I feel my background is crucial for others to understand my circumstances: I am from a third world country, and my school life was seldom great, but I guess that’s true for most people considering the rotten high schools of today. Mathematics, to me always felt like something very logical, but figuring out the logical resultant was never fun to me, because I couldn’t connect the dots myself; I could only ever know how and why I would connect the dots the way the textbook intended. My school never tried to help me with this either.
After ten years of such schooling, I had some ideas on how to tackle this problem: best of them one was to fully understand the fundamentals. So I tried reading my textbooks from former school years, but it hardly really helped… I was scoring better on papers, but I never truly found it fun doing it. It was slightly more exciting, sure, but not very fun. I was demotivated by this; I then conjectured that mathematics just isn’t my thing and I should embrace the thought.
Then I started embracing my circum- No… I started pretending to be embracing my circumstances: I don’t think I ever just blindly accepted that I sucked at mathematics; there were parts of me that were yearning to make it fun and then see how I performed. Subsequently, I started reading external books, eventually grabbed one on number theory — the book I discussed about in the first paragraph.
This book had some cool ways of visualizing mathematical concepts. I was never taught triangular numbers in my school textbooks but I found out about it from this book.
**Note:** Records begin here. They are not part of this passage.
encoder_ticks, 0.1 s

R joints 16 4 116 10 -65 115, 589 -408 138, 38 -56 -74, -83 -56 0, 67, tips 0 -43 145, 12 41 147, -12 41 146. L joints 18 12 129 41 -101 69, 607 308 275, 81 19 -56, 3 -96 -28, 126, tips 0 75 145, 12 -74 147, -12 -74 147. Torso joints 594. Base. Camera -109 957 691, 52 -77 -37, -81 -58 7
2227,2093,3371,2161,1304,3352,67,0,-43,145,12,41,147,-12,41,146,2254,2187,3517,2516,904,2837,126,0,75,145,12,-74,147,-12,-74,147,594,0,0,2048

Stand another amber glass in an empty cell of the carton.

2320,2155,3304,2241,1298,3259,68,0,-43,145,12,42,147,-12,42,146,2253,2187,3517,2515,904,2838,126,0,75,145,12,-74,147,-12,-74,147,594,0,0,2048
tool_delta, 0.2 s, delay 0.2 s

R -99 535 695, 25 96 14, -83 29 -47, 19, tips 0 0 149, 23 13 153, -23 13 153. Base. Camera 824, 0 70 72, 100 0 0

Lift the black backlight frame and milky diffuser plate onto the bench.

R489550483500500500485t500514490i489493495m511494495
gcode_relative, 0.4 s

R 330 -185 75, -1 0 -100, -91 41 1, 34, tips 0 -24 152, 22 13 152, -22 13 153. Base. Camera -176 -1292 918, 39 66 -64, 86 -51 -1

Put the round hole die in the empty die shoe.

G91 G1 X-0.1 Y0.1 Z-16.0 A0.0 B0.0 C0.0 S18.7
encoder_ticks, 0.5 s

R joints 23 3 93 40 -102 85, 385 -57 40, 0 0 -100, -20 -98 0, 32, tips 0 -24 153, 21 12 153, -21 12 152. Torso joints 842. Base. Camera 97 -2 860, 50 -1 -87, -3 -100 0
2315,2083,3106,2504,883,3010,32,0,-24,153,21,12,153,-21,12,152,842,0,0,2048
Triangular numbers are numbers that can form a triangle if you assume the triangular number $x$ as that number of cells. Even if I had heard about square numbers, my school textbooks only ever described it algebraically. This book manifested in me new ways of looking at square and triangular numbers, they are geometrically just box and triangles. I know, I know, basic stuff for geometry people, but my knowledge was akin to kindergarten boys until yesterday’s breakthrough via this book.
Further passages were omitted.